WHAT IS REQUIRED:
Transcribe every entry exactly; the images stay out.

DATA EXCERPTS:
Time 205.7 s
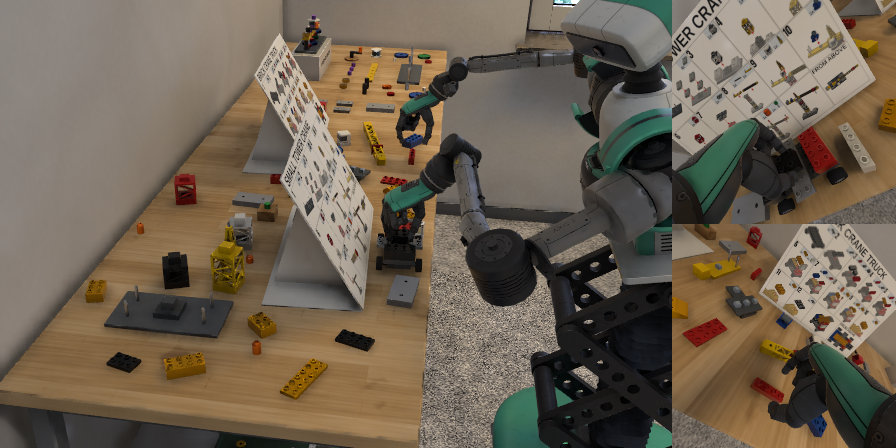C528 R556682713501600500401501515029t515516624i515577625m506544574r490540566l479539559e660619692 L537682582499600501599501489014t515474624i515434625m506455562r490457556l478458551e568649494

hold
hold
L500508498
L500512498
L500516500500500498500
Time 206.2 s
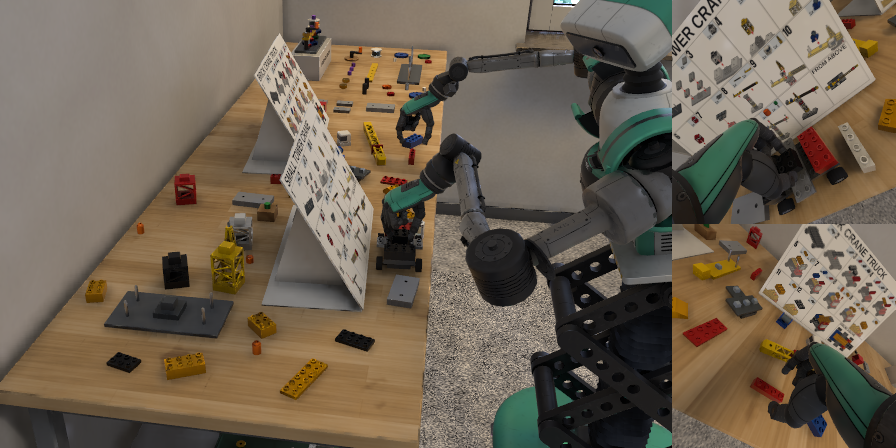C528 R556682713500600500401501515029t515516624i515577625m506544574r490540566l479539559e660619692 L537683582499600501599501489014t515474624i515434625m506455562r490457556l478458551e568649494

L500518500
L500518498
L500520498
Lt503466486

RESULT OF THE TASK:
Time 205.7 s
C528 R556682713501600500401501515029t515516624i515577625m506544574r490540566l479539559e660619692 L537682582499600501599501489014t515474624i515434625m506455562r490457556l478458551e568649494

hold
hold
L500508498
L500512498
L500516500500500498500
Time 206.2 s
C528 R556682713500600500401501515029t515516624i515577625m506544574r490540566l479539559e660619692 L537683582499600501599501489014t515474624i515434625m506455562r490457556l478458551e568649494

L500518500
L500518498
L500520498
Lt503466486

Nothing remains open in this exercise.